MY KOLKATA EDUGRAPH
ADVERTISEMENT
regular-article-logo Sunday, 09 November 2025

India’s hidden-TB hunt shows little bite: Just 8% of high-risk people screened against 90% benchmark

A snapshot evaluation led by government researchers found that the Central TB Division’s active case finding (ACF) programme had failed to meet four of its six performance benchmarks — gaps that could leave TB transmission chains intact

G.S. Mudur Published 09.11.25, 06:13 AM
Representational image

Representational image File picture

India’s drive to detect and treat hidden tuberculosis cases has fallen short of multiple key targets, with fewer than 8 per cent of the high-risk population screened against a desirable 90 per cent benchmark, among other deficits.

A snapshot evaluation led by government researchers found that the Central TB Division’s active case finding (ACF) programme had failed to meet four of its six performance benchmarks — gaps that could leave TB transmission chains intact.

ADVERTISEMENT

Under the ACF initiative, health workers conduct nationwide house-to-house or community campaigns, screening high-risk population groups to find active but undiagnosed TB that can worsen and spread to close contacts.

High-risk groups include the contacts of TB patients, the elderly, residents of areas with unusually high levels of TB, and populations with risk factors such as undernutrition, low socio-economic status, occupational exposure, smoking and alcohol use.

Many people with active TB remain undiagnosed because they can go months without symptoms that would prompt them to seek medical care.

India had some 500,000 such hidden TB patients in 2022, experts have estimated based on expected incidence and recorded cases — about a fifth of the country’s 2.4 million recorded cases.

Finding and treating them through effective ACF is central to India’s TB elimination goal, set by the Narendra Modi government in 2018 for 2025, but still unmet.

The new evaluation by researchers from the Indian Council of Medical Research-National Institute of Epidemiology (NIE) in Chennai and collaborating institutions, covering 30 randomly selected districts across India, points to shortfalls across the ACF cascade.

The Central TB Division commissioned what researchers called the most detailed evaluation of the ACF yet, using individual-level data from a dedicated ACF form to assess performance against set benchmarks.

Among the 7.8 million people at high risk in the 30 districts, ACF staff screened 581,633 — or just 7.4 per cent — far below the 90 per cent target. They identified 11,357 presumed cases, or 2 per cent of those screened, below the expected 5 per cent.

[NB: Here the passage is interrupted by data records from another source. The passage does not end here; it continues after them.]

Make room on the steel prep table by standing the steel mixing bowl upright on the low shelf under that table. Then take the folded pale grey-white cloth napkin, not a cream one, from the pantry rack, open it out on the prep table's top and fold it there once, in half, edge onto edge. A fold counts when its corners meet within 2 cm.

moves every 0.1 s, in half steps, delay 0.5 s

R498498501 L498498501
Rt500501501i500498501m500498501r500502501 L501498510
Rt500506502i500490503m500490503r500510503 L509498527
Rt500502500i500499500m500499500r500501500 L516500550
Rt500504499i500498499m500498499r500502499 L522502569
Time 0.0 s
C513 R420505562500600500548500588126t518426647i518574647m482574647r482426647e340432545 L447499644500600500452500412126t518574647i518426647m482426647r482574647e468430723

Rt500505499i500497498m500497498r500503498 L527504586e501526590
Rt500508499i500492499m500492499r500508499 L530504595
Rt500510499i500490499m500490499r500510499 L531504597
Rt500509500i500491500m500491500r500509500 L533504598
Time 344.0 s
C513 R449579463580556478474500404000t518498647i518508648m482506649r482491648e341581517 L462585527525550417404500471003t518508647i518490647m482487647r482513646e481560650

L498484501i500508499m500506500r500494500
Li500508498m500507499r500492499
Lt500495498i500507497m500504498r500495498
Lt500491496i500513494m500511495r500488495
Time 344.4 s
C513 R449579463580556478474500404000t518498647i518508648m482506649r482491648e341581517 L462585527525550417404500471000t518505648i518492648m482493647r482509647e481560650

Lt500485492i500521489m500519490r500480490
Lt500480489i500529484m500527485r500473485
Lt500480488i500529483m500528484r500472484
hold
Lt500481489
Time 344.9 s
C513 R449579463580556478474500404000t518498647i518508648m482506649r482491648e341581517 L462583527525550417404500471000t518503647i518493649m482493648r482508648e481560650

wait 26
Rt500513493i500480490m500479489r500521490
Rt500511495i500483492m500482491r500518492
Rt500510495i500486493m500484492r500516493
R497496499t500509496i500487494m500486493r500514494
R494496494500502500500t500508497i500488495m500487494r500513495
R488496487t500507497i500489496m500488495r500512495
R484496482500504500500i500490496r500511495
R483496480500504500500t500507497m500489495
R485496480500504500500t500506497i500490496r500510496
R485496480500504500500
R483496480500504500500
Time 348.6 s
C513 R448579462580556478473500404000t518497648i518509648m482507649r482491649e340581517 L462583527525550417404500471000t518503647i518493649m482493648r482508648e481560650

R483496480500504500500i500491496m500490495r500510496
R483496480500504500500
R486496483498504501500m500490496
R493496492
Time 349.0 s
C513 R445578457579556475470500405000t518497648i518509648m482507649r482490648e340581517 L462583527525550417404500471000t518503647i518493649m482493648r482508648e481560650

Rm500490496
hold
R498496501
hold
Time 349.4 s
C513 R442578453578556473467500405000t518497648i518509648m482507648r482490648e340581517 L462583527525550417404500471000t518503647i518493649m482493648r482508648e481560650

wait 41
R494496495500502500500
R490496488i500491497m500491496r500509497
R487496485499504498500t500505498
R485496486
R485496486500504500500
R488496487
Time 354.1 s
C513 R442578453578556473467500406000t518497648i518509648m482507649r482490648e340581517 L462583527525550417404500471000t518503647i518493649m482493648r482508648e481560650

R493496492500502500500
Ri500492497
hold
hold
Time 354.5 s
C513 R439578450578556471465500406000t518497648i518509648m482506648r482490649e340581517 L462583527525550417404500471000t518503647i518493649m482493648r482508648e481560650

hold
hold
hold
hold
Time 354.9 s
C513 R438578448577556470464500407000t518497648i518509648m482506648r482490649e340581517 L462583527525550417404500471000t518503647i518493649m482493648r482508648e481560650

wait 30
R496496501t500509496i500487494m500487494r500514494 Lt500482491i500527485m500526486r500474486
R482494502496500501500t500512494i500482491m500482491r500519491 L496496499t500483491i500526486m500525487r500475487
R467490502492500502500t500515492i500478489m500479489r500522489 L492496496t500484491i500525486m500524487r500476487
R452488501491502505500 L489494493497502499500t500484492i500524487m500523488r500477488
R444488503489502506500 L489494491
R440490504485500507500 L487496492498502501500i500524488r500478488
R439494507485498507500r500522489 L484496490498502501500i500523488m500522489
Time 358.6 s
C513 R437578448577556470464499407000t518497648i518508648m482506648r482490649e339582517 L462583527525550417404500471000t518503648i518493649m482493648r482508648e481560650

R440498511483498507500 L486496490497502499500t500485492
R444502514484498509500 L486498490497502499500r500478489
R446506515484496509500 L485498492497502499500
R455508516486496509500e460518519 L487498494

Of these, 7,527 or 66 per cent underwent sputum testing, short of the 95 per cent benchmark. Testing confirmed TB in 117 patients, or 1.6 per cent, below the expected 5 per cent positivity. All 117 were placed on treatment.

Only the share of the district’s population mapped as high-risk and the share of ACF-detected patients started on treatment exceeded the benchmarks, the researchers reported in PLOS Global Public Health.

“Inadequate training of ACF staff, knowledge gaps and differences between what is known and what is practised are likely contributing to these shortfalls,” Hemant Shewade, a scientist at the NIE and the study’s first author, told
The Telegraph.

Effective planning and more resources for ACF campaigns are needed to cover 90 per cent of the high-risk people at least once a year, Shewade and his colleagues wrote.

“The findings flag a harsh reality about TB in India — the ACF initiative is not working as effectively as it should,” said Sachin Atre, a TB researcher at the DY Patil Medical College in Pune who was not associated with the NIE study.

Poor-quality ACF campaigns threaten to delay TB elimination because, without timely diagnosis, people with TB will continue to spread the infection. Studies suggest that a person with active lung TB can infect up to six close contacts over a year.

Multiple factors may account for the ACF’s poor performance, Atre said. Social stigma may hold people back from revealing symptoms to strangers, and temporary staff recruited for campaigns might not be adequately trained or motivated or may face resource constraints.

“What we know is that nearly eight years after it started, the ACF isn’t working,” Atre told this newspaper. “It might be wiser to channel the resources used for ACF campaigns into strengthening the existing TB control programme, which relies on treating cases when they seek medical help.”

India’s progress against TB has been slower than it had hoped. A World Health Organisation report estimated in 2024 that India’s TB incidence was 195 per 100,000 people in 2023. The health ministry’s elimination plan unveiled in 2017 had set multiple milestones, including reducing TB incidence from 217 per 100,000 in 2015 to 77 by 2023 and 44 by 2025.